[Say what you will, and scratch my heart to find]

Say what you will, and scratch my heart to find 
The roots of last year’s roses in my breast; 
I am as surely riper in my mind 
As if the fruit stood in the stalls confessed. 
Laugh at the unshed leaf, say what you will, 
Call me in all things what I was before, 
A flutterer in the wind, a woman still; 
I tell you I am what I was and more.

My branches weigh me down, frost cleans the air. 
My sky is black with small birds bearing south; 
Say what you will, confuse me with fine care, 
Put by my word as but an April truth,— 
Autumn is no less on me that a rose 
Hugs the brown bough and sighs before it goes.

Credit

This poem is in the public domain. Published in Poem-a-Day on August 24, 2024, by the Academy of American Poets.

About this Poem

“[Say what you will, and scratch my heart to find]” is the eighth and last sonnet featured by Edna St.

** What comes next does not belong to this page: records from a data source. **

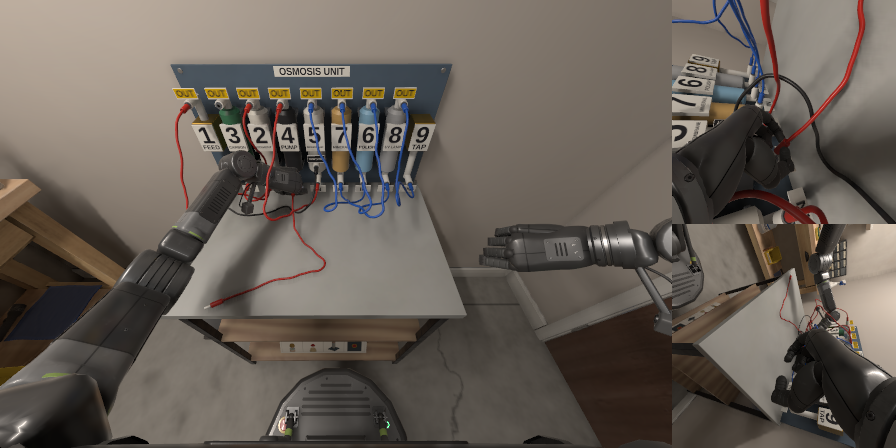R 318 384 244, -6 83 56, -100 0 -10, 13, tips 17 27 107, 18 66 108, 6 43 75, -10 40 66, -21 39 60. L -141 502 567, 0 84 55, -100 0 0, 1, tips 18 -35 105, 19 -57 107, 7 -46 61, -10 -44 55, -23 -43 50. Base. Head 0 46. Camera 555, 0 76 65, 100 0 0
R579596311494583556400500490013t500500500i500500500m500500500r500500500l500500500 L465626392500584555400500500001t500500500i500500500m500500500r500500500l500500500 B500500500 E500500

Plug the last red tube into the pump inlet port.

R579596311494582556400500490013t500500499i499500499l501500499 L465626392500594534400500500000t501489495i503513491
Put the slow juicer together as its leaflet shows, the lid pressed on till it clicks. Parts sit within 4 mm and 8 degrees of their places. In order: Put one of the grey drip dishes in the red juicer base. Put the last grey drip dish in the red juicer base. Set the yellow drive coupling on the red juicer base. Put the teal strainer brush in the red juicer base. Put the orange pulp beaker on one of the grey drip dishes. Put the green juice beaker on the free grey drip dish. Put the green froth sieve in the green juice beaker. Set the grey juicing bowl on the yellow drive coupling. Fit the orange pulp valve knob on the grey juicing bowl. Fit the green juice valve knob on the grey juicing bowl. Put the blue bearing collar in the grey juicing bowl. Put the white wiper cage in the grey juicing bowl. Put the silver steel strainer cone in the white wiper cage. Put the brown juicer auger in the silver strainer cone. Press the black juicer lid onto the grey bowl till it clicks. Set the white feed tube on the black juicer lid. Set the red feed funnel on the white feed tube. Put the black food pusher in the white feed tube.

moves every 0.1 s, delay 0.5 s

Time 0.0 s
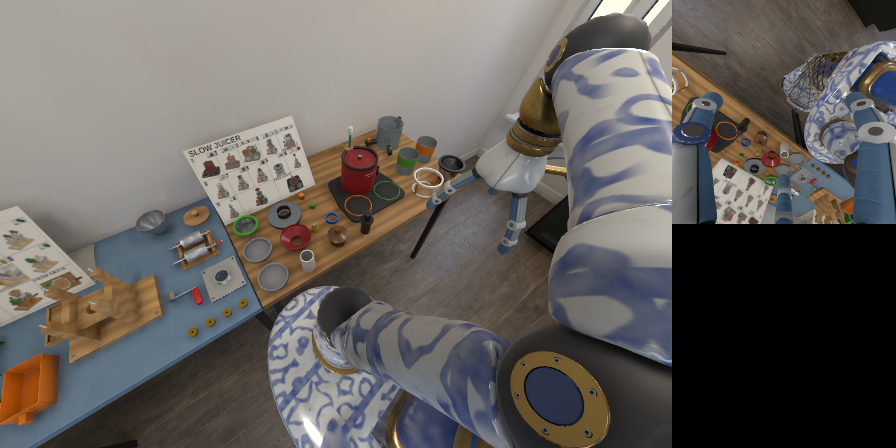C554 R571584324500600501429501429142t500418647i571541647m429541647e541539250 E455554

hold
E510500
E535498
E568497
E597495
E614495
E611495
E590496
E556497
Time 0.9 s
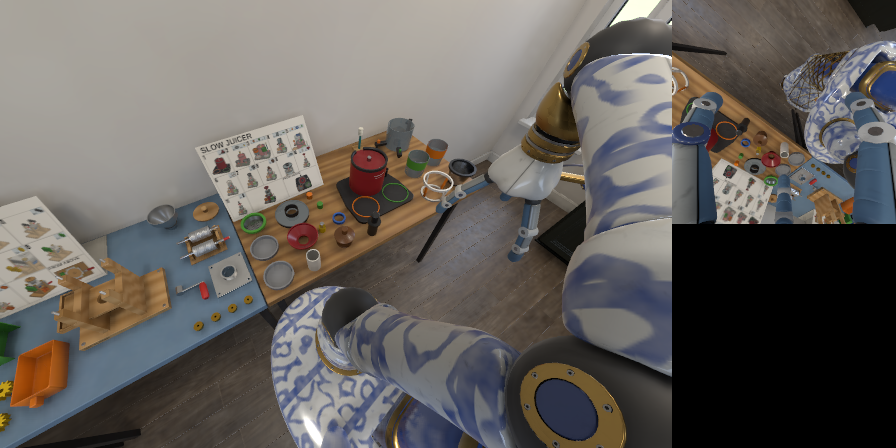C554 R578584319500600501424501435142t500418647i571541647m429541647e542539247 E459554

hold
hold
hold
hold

Vincent Millay in the anthology American Poetry, 1922: A Miscellany (Harcourt, Brace and Company, 1922). In 1927, The English Journal published “Edna St. Vincent Millay,” an essay by poet and literary critic Edward Davison. Davison praised and criticized Millay, stating, “Miss Millay’s metrical facility is usually clever enough to conceal her verbal lapses from a hasty reader. Her best work is written in an unfaltering, precise, and slightly epigrammatic style that weighs every word even when, as occasionally, it forgets to weigh the phrase.” Despite Millay’s popularity and winning a Pulitzer Prize for her poetry collection The Ballad of the Harp-Weaver (Flying Cloud Press, 1922), Davison concluded his essay with: “[Millay’s] work is not the poetic expression of some more or less consistent scheme of values, like the work of Mr. A. E. Housman, Mr. Robert Frost, Mrs. Browning […]. It has no scale to measure the world. Lacking that, a poet cannot even approach greatness.” In 1943, Millay won the Robert Frost Medal from the Poetry Society of America for her lifetime service to American poetry.